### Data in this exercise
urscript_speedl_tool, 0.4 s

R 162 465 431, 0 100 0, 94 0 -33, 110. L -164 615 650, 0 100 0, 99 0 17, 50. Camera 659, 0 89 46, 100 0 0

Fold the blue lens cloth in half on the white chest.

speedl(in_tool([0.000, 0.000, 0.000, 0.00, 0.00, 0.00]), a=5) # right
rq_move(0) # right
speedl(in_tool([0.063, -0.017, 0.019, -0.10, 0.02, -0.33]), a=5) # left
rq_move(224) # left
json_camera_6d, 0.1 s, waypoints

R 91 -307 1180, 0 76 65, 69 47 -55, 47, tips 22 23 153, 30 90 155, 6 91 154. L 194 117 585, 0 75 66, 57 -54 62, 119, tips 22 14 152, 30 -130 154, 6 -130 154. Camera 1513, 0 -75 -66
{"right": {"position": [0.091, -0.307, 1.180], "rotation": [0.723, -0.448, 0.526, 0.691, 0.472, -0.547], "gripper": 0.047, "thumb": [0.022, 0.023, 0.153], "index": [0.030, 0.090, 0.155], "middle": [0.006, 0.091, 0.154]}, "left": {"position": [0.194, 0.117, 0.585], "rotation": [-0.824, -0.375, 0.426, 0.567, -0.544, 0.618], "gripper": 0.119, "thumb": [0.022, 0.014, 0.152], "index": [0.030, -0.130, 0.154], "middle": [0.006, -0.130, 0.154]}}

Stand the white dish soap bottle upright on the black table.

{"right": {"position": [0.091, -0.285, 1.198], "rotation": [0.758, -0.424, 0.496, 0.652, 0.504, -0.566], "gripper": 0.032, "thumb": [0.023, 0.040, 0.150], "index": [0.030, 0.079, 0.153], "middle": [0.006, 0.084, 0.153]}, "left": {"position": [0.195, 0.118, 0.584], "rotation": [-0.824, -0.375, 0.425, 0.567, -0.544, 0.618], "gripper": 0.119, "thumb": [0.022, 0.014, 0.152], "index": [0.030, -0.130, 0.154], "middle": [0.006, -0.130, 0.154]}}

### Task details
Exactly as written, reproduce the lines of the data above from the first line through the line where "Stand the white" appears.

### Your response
urscript_speedl_tool, 0.4 s

R 162 465 431, 0 100 0, 94 0 -33, 110. L -164 615 650, 0 100 0, 99 0 17, 50. Camera 659, 0 89 46, 100 0 0

Fold the blue lens cloth in half on the white chest.

speedl(in_tool([0.000, 0.000, 0.000, 0.00, 0.00, 0.00]), a=5) # right
rq_move(0) # right
speedl(in_tool([0.063, -0.017, 0.019, -0.10, 0.02, -0.33]), a=5) # left
rq_move(224) # left
json_camera_6d, 0.1 s, waypoints

R 91 -307 1180, 0 76 65, 69 47 -55, 47, tips 22 23 153, 30 90 155, 6 91 154. L 194 117 585, 0 75 66, 57 -54 62, 119, tips 22 14 152, 30 -130 154, 6 -130 154. Camera 1513, 0 -75 -66
{"right": {"position": [0.091, -0.307, 1.180], "rotation": [0.723, -0.448, 0.526, 0.691, 0.472, -0.547], "gripper": 0.047, "thumb": [0.022, 0.023, 0.153], "index": [0.030, 0.090, 0.155], "middle": [0.006, 0.091, 0.154]}, "left": {"position": [0.194, 0.117, 0.585], "rotation": [-0.824, -0.375, 0.426, 0.567, -0.544, 0.618], "gripper": 0.119, "thumb": [0.022, 0.014, 0.152], "index": [0.030, -0.130, 0.154], "middle": [0.006, -0.130, 0.154]}}

Stand the white dish soap bottle upright on the black table.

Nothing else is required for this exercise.